何となく距離を測りあぐねている私たちを見兼ねたか、それともただのお節介か。政宗たちは恐らく後者のような気もするが、どちらにせよ気を遣わせてしまったことには変わりないだろう。別に平気なんだけどなあ…とは思いつつも、色んな人から背中を押されて今があるわけだし、鬱陶しく思うのは何か違う気がした。

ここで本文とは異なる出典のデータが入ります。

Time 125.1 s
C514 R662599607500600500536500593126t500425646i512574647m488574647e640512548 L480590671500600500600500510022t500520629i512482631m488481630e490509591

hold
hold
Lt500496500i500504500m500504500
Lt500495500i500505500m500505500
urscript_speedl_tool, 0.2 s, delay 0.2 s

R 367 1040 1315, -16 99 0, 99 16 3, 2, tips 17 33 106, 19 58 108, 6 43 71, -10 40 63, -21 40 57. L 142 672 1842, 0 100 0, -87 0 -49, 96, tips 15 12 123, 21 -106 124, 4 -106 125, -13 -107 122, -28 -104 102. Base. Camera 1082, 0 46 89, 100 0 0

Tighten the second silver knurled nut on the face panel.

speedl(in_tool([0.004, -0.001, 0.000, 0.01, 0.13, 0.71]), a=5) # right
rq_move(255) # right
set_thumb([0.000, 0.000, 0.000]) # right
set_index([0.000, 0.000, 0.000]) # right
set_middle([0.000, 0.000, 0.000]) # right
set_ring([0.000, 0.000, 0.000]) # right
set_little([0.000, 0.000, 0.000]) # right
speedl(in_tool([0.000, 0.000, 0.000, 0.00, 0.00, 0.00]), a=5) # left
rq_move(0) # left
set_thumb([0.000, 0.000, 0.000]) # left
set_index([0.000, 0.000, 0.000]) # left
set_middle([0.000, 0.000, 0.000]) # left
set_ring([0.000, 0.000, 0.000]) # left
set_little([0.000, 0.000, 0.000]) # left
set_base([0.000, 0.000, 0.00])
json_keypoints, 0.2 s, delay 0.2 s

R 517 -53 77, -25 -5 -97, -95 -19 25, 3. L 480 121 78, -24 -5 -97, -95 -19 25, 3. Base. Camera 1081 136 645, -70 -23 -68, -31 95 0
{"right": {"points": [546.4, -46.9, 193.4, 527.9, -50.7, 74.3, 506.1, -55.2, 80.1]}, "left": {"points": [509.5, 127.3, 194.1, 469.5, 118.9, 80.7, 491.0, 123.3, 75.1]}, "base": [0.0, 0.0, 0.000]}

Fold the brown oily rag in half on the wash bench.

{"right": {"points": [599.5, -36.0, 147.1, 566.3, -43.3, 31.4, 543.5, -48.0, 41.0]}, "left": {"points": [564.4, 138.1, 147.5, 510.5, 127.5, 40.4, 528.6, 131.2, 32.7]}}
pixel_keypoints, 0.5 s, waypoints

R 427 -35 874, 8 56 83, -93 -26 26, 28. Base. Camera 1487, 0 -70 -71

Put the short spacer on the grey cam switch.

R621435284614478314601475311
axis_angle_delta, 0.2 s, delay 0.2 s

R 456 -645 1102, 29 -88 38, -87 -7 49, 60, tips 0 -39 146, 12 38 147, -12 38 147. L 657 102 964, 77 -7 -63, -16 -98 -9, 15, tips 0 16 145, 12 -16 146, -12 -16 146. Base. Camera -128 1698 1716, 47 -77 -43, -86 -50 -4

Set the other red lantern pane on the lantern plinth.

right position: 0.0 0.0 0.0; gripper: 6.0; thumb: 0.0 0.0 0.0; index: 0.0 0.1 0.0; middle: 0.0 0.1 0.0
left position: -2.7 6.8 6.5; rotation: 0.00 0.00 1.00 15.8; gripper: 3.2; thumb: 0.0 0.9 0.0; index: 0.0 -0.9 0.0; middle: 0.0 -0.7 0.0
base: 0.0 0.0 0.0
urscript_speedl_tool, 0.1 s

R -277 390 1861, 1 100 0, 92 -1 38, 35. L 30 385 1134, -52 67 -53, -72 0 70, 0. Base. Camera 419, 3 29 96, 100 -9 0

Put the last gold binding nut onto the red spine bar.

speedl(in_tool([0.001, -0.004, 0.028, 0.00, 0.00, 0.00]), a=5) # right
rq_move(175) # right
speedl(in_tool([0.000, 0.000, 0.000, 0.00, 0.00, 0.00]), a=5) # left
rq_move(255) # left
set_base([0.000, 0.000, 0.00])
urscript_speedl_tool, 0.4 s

「……弘ちゃん?あの、無理なら無理で構わないんだけど…」
「っえ、あ…ごめん大丈夫、何でもない」


私もかすがに放り出されたようなもんだし…と視線を泳がすと、佐助は目を丸くした。ふうん、とおざなりな相槌を打つ。それから何か気付いたように、あぁ…と呟いて含み笑いを零した。


「わかった、学校前交番の上杉巡査だろ」
「……何でわかんの」
「あいつが弘ちゃん放ってどっか行くなんて相当だしねえ」


まあお蔭で弘ちゃんと過ごせそうだけど、なんて肩を竦めた佐助。その素振りに何だかくすぐったくなって、つい目線を床の板目に落とす。こういう人なんだ、とは思っていても佐助のストレートな物言いにはどうしても怯むことが多い。
気を取り直してまた視線を彼に合わせれば、窺うような飴色とぶつかった。未だ遠慮の残るその色に思わず苦笑をこぼす。


「じゃあ、このまま教室でいい?」
「屋上は?寒いかな」
「寒いっていうか……たぶん今は屋上まで行くのも疲れるでしょう、佐助が」


けっきょく今朝だって、あれから二回ほど短く休憩を挟んでいる。あまりの体力の落ち幅に何よりも本人が一番絶望していたというのに、それでも屋上が良いんだろうか。困惑したまま佐助を見上げると、彼はへらっと目尻を下げて笑った。わりと垂れ目な方だから、自然とそうなるのかもしれない。


「でも、二人きりがいい」
「っ…」
「ダメ?」


私が一番好きな、無邪気であどけない笑顔。…狡いな、と思った。そんな表情で言われてしまったら、私も突っぱねることができない。ぐっと押し黙ってしまった私を、佐助の無垢な瞳が貫く。うっ…あ、あざとい…!


「……弁当、取ってきます」
「へへ、やった」


しばらく視線と視線の攻防戦が続き、最終的に折れたのはやはり私の方だった。